W ostatnich filmach Woody’ego Allena, najbardziej brakuje mi Allena. Twórca niechętnie pojawia się przed kamerą, bo jak twierdzi: „to nieetyczne, by pokazywać ludziom chodzącą reklamę kiepskiej starości…”. Zdaje się, że odkąd reżyser odkrył talent Jessego Eisenberga nie musi się już martwić. 32 -letni aktor potrafi doskonale dostroić się do ulubionych allenowskich bohaterów – uroczych neurotyków, bezskutecznie usiłujących dojść do ładu ze swoimi emocjami.
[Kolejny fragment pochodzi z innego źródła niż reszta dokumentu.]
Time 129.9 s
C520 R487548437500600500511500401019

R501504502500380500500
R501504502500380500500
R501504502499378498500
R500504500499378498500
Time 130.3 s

W Śmietance towarzyskiej Eisenberg gra zahukanego nowojorczyka, który opuszcza Bronx, swoich kłótliwych rodziców oraz trudniącego się gangsterką brata i wyrusza na Zachód w poszukiwaniu szczęścia. Trafia do Fabryki Snów, świata, o którym zwykli śmiertelnicy mogą tylko pomarzyć. Ale dzięki protekcji wuja Phila (Steve Carell), wpływowego agenta gwiazd, Bobby wślizguje się do niego tylnymi drzwiami. Zostaje chłopcem na posyłki. Problem w tym, że barwny świat i celebryckie życie tak samo chłopaka fascynuje, co … nudzi. Dopiero piękna asystentka wuja – Vonnie (Kristen Stewart) wywróci świat Bobby’ego do góry nogami.
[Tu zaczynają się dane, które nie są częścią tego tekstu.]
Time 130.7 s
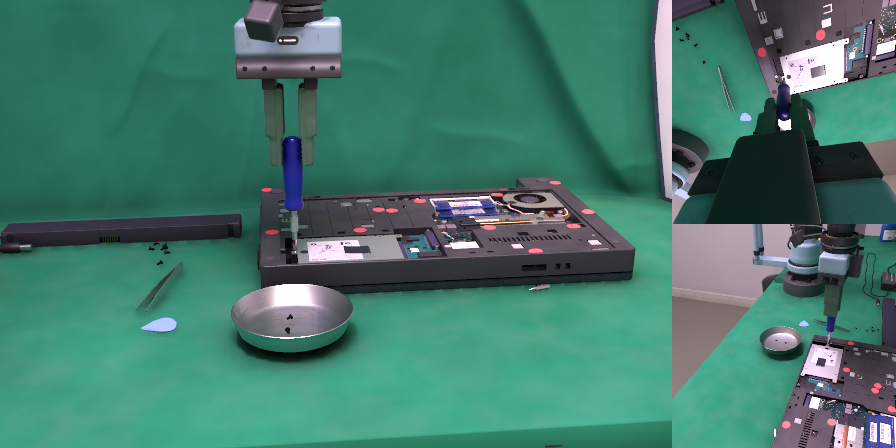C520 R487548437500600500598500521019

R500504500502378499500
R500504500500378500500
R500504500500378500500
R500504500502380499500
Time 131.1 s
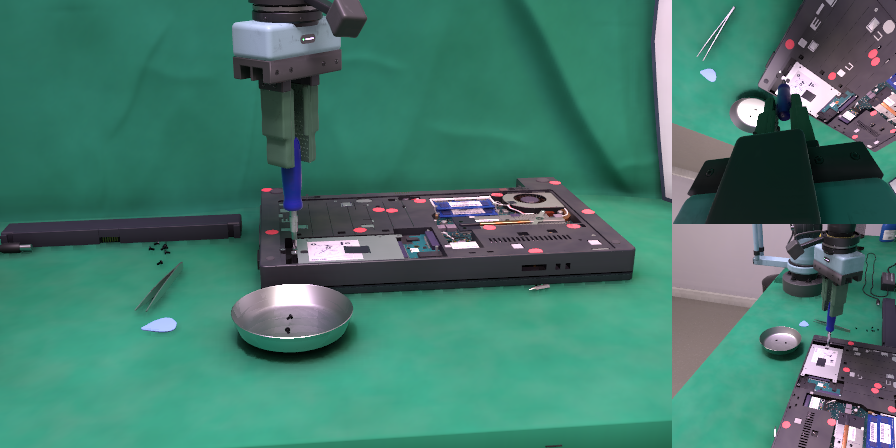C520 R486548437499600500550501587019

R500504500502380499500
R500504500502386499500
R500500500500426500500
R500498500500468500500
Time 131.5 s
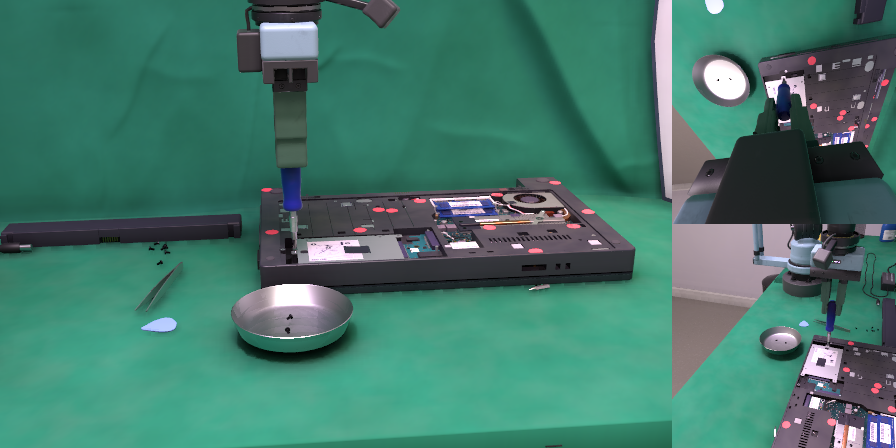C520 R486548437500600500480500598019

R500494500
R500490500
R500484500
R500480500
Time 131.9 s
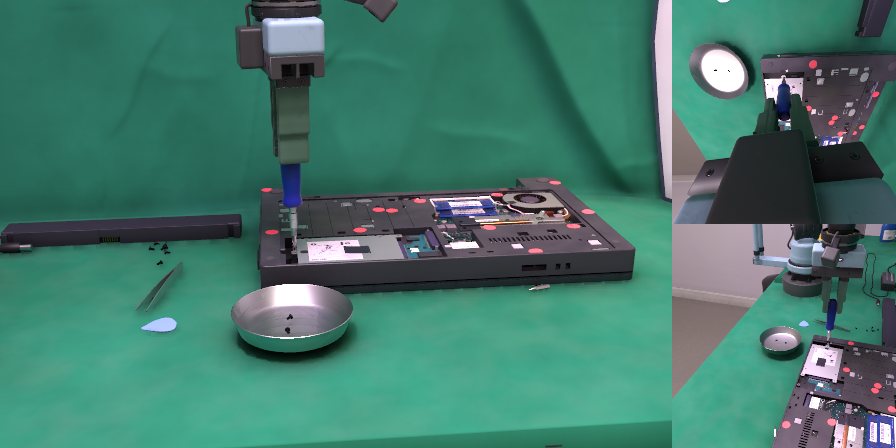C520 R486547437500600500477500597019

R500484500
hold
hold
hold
Choć Woody Allen powtarza samego siebie (chwiejny emocjonalnie bohater, związek młodszej kobiety ze starszym mężczyzną, żarty z żydowskiego pochodzenia, ukochany jazz w tle), to jednak Śmietanka towarzyska ma czar i świeżość, której brakowało jego ostatnim filmom (zwłaszcza Magii w blasku księżyca i Nieracjonalnemu mężczyźnie). Spora w tym zasługa cudownego klimatu beztroskiej Kalifornii (znakomite skąpane w złotej sepii zdjęcia Vittorio Storaro) i magii starego Hollywood (z lat 30-tych), którą udało się wyczarować z takim samym powodzeniem jak ostatnio braciom Coen w Ave Cezar!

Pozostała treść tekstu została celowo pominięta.